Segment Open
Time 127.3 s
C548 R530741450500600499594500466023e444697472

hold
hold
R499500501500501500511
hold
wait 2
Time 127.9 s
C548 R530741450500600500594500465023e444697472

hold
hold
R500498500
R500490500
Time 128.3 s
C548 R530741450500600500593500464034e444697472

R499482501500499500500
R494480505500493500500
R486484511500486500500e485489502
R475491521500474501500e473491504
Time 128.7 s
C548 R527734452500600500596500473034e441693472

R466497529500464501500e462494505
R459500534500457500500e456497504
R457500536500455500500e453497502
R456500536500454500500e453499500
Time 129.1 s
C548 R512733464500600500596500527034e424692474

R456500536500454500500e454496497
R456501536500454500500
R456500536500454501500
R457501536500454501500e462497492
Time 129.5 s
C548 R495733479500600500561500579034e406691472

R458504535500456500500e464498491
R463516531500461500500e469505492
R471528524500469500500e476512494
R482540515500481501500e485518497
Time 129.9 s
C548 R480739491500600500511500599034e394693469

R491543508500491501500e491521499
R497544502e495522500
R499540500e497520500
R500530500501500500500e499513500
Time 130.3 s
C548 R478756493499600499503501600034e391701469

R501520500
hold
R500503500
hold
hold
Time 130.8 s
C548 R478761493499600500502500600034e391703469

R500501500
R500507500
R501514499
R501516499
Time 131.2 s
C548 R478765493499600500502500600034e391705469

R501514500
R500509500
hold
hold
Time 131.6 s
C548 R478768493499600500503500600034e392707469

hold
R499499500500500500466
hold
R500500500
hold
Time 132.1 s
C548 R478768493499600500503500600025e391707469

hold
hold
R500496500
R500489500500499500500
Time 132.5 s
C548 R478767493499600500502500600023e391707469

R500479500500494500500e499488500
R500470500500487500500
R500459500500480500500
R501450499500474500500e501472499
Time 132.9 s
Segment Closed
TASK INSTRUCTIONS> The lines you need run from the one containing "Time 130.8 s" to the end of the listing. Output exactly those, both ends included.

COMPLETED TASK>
Time 130.8 s
C548 R478761493499600500502500600034e391703469

R500501500
R500507500
R501514499
R501516499
Time 131.2 s
C548 R478765493499600500502500600034e391705469

R501514500
R500509500
hold
hold
Time 131.6 s
C548 R478768493499600500503500600034e392707469

hold
R499499500500500500466
hold
R500500500
hold
Time 132.1 s
C548 R478768493499600500503500600025e391707469

hold
hold
R500496500
R500489500500499500500
Time 132.5 s
C548 R478767493499600500502500600023e391707469

R500479500500494500500e499488500
R500470500500487500500
R500459500500480500500
R501450499500474500500e501472499
Time 132.9 s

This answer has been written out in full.